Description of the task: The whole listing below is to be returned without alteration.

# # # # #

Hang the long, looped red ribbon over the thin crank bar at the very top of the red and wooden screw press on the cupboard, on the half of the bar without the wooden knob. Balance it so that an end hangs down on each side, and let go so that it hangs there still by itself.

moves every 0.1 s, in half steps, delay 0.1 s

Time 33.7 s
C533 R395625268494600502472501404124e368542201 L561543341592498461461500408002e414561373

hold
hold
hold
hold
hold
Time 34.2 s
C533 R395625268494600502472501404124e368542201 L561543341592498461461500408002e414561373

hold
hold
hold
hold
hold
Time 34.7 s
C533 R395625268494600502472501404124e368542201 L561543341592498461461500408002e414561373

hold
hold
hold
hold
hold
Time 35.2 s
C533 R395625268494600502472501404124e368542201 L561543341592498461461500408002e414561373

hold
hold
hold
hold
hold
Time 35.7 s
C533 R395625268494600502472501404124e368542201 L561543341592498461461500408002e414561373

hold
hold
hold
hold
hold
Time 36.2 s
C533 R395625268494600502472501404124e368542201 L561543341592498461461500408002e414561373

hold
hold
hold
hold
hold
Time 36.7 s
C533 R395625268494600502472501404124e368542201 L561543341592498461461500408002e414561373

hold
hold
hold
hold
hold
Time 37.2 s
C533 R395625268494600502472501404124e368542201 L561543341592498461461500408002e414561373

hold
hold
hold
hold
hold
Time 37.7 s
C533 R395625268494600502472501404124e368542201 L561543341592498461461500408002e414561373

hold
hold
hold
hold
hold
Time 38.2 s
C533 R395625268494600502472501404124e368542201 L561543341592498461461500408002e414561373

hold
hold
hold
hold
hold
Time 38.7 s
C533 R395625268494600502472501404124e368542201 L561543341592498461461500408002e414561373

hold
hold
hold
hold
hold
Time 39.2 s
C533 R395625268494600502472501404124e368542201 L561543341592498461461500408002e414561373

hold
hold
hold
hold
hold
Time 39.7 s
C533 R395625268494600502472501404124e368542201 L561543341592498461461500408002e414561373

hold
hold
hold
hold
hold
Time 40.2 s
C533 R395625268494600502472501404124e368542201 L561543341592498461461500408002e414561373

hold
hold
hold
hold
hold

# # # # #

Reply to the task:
Hang the long, looped red ribbon over the thin crank bar at the very top of the red and wooden screw press on the cupboard, on the half of the bar without the wooden knob. Balance it so that an end hangs down on each side, and let go so that it hangs there still by itself.

moves every 0.1 s, in half steps, delay 0.1 s

Time 33.7 s
C533 R395625268494600502472501404124e368542201 L561543341592498461461500408002e414561373

hold
hold
hold
hold
hold
Time 34.2 s
C533 R395625268494600502472501404124e368542201 L561543341592498461461500408002e414561373

hold
hold
hold
hold
hold
Time 34.7 s
C533 R395625268494600502472501404124e368542201 L561543341592498461461500408002e414561373

hold
hold
hold
hold
hold
Time 35.2 s
C533 R395625268494600502472501404124e368542201 L561543341592498461461500408002e414561373

hold
hold
hold
hold
hold
Time 35.7 s
C533 R395625268494600502472501404124e368542201 L561543341592498461461500408002e414561373

hold
hold
hold
hold
hold
Time 36.2 s
C533 R395625268494600502472501404124e368542201 L561543341592498461461500408002e414561373

hold
hold
hold
hold
hold
Time 36.7 s
C533 R395625268494600502472501404124e368542201 L561543341592498461461500408002e414561373

hold
hold
hold
hold
hold
Time 37.2 s
C533 R395625268494600502472501404124e368542201 L561543341592498461461500408002e414561373

hold
hold
hold
hold
hold
Time 37.7 s
C533 R395625268494600502472501404124e368542201 L561543341592498461461500408002e414561373

hold
hold
hold
hold
hold
Time 38.2 s
C533 R395625268494600502472501404124e368542201 L561543341592498461461500408002e414561373

hold
hold
hold
hold
hold
Time 38.7 s
C533 R395625268494600502472501404124e368542201 L561543341592498461461500408002e414561373

hold
hold
hold
hold
hold
Time 39.2 s
C533 R395625268494600502472501404124e368542201 L561543341592498461461500408002e414561373

hold
hold
hold
hold
hold
Time 39.7 s
C533 R395625268494600502472501404124e368542201 L561543341592498461461500408002e414561373

hold
hold
hold
hold
hold
Time 40.2 s
C533 R395625268494600502472501404124e368542201 L561543341592498461461500408002e414561373

hold
hold
hold
hold
hold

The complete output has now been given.